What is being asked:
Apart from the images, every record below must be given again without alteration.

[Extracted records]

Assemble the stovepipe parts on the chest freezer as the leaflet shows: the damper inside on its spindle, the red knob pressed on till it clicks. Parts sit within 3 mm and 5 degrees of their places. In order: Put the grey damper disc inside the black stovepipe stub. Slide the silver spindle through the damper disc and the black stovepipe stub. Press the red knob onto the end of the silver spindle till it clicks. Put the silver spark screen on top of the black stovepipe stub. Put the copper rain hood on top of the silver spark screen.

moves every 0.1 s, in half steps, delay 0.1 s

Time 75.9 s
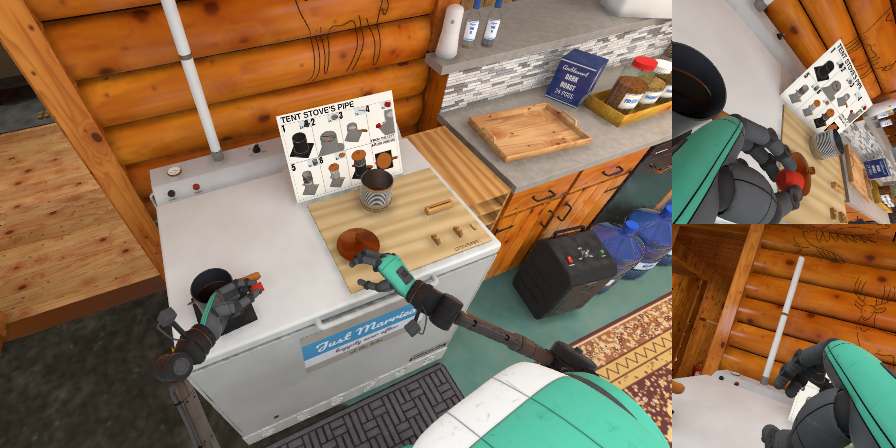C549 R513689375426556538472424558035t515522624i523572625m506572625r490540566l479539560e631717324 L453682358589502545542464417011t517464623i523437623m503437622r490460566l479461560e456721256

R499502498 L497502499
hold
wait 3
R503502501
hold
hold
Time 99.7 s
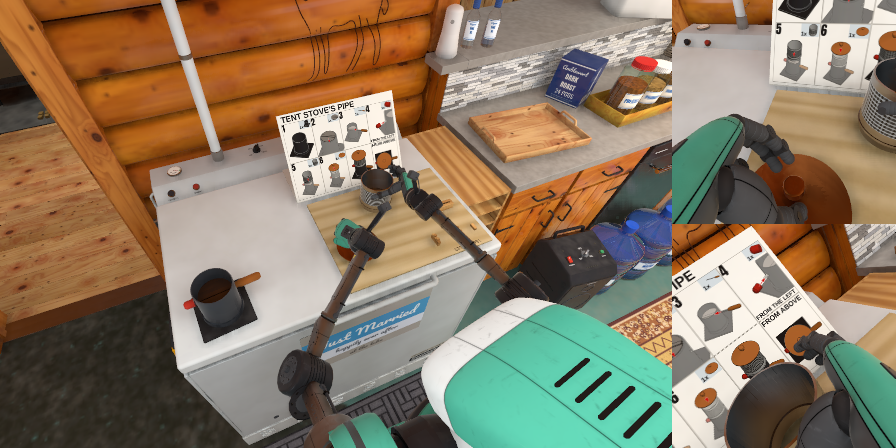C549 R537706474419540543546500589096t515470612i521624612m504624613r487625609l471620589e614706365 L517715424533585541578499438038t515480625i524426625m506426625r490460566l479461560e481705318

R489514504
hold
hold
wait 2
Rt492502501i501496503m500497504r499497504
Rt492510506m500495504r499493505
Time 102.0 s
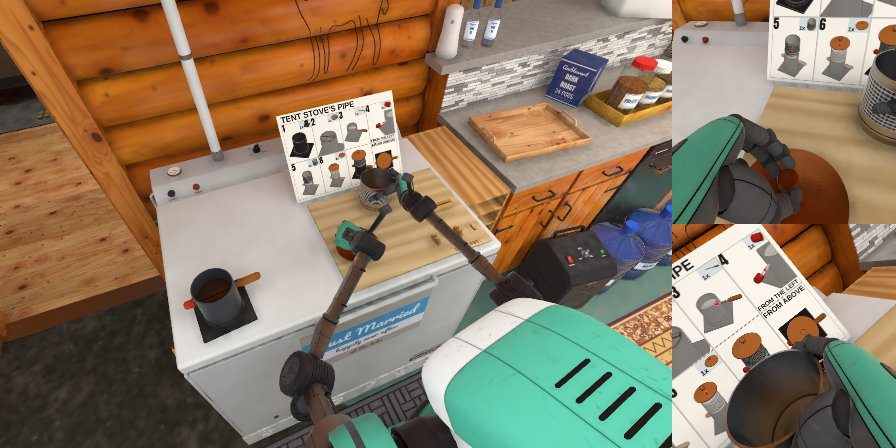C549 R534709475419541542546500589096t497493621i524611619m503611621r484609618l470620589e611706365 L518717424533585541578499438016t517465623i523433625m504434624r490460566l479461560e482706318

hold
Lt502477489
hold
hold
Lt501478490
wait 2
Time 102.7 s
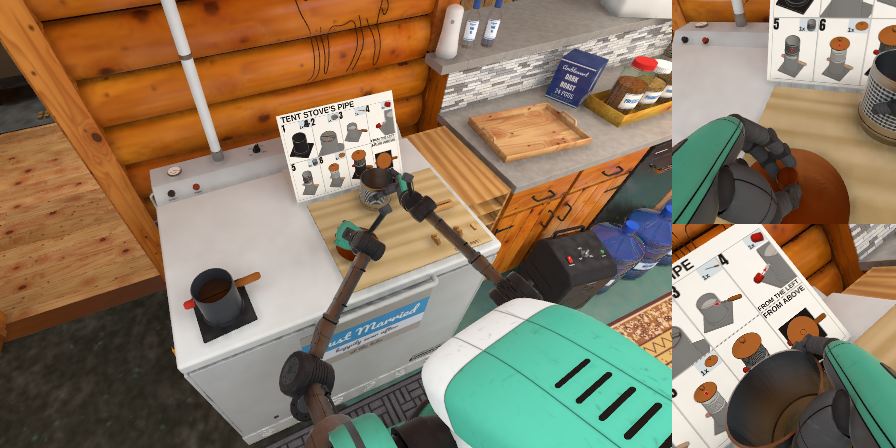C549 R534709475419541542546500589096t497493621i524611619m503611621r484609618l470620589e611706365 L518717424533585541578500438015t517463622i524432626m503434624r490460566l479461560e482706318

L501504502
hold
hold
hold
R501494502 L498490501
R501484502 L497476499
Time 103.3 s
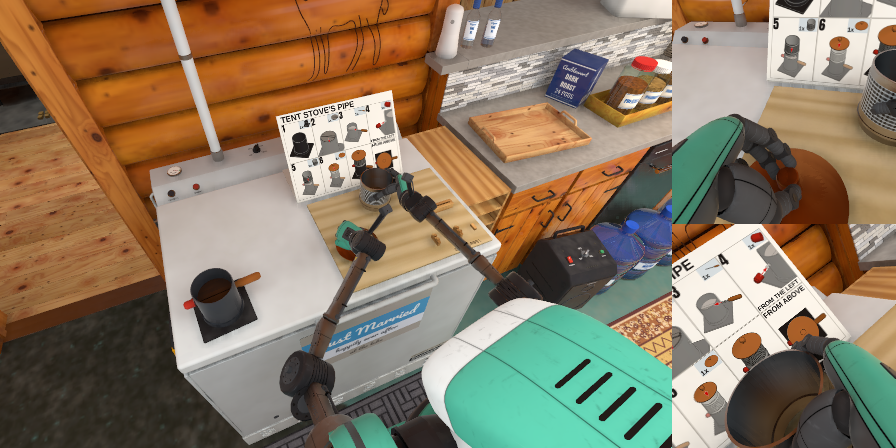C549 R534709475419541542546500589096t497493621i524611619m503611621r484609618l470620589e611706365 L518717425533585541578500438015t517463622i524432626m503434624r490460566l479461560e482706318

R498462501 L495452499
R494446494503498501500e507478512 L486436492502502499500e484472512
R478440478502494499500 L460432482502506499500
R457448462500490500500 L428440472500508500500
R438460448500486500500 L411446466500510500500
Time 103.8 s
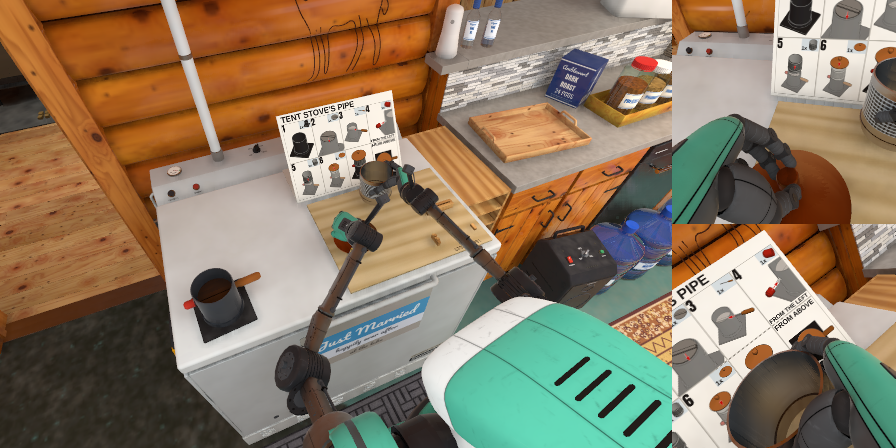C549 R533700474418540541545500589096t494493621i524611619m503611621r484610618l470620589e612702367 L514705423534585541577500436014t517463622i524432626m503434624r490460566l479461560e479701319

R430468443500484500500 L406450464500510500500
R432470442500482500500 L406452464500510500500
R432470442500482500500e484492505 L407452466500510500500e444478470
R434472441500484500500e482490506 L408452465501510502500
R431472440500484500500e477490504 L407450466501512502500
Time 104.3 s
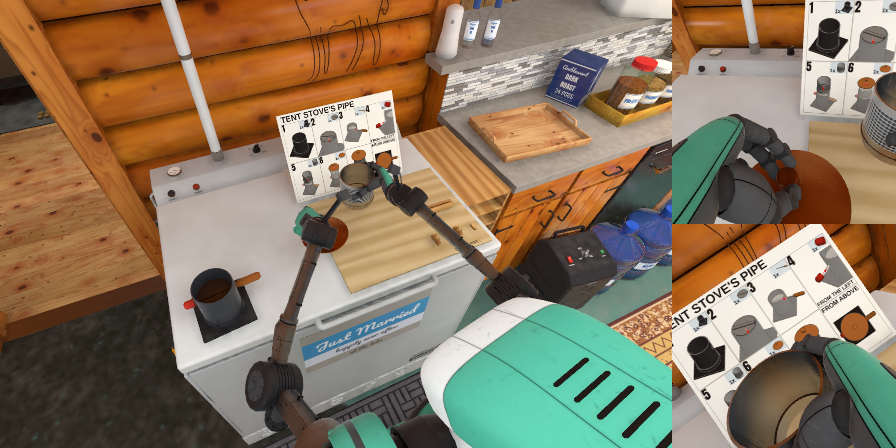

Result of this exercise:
Assemble the stovepipe parts on the chest freezer as the leaflet shows: the damper inside on its spindle, the red knob pressed on till it clicks. Parts sit within 3 mm and 5 degrees of their places. In order: Put the grey damper disc inside the black stovepipe stub. Slide the silver spindle through the damper disc and the black stovepipe stub. Press the red knob onto the end of the silver spindle till it clicks. Put the silver spark screen on top of the black stovepipe stub. Put the copper rain hood on top of the silver spark screen.

moves every 0.1 s, in half steps, delay 0.1 s

Time 75.9 s
C549 R513689375426556538472424558035t515522624i523572625m506572625r490540566l479539560e631717324 L453682358589502545542464417011t517464623i523437623m503437622r490460566l479461560e456721256

R499502498 L497502499
hold
wait 3
R503502501
hold
hold
Time 99.7 s
C549 R537706474419540543546500589096t515470612i521624612m504624613r487625609l471620589e614706365 L517715424533585541578499438038t515480625i524426625m506426625r490460566l479461560e481705318

R489514504
hold
hold
wait 2
Rt492502501i501496503m500497504r499497504
Rt492510506m500495504r499493505
Time 102.0 s
C549 R534709475419541542546500589096t497493621i524611619m503611621r484609618l470620589e611706365 L518717424533585541578499438016t517465623i523433625m504434624r490460566l479461560e482706318

hold
Lt502477489
hold
hold
Lt501478490
wait 2
Time 102.7 s
C549 R534709475419541542546500589096t497493621i524611619m503611621r484609618l470620589e611706365 L518717424533585541578500438015t517463622i524432626m503434624r490460566l479461560e482706318

L501504502
hold
hold
hold
R501494502 L498490501
R501484502 L497476499
Time 103.3 s
C549 R534709475419541542546500589096t497493621i524611619m503611621r484609618l470620589e611706365 L518717425533585541578500438015t517463622i524432626m503434624r490460566l479461560e482706318

R498462501 L495452499
R494446494503498501500e507478512 L486436492502502499500e484472512
R478440478502494499500 L460432482502506499500
R457448462500490500500 L428440472500508500500
R438460448500486500500 L411446466500510500500
Time 103.8 s
C549 R533700474418540541545500589096t494493621i524611619m503611621r484610618l470620589e612702367 L514705423534585541577500436014t517463622i524432626m503434624r490460566l479461560e479701319

R430468443500484500500 L406450464500510500500
R432470442500482500500 L406452464500510500500
R432470442500482500500e484492505 L407452466500510500500e444478470
R434472441500484500500e482490506 L408452465501510502500
R431472440500484500500e477490504 L407450466501512502500
Time 104.3 s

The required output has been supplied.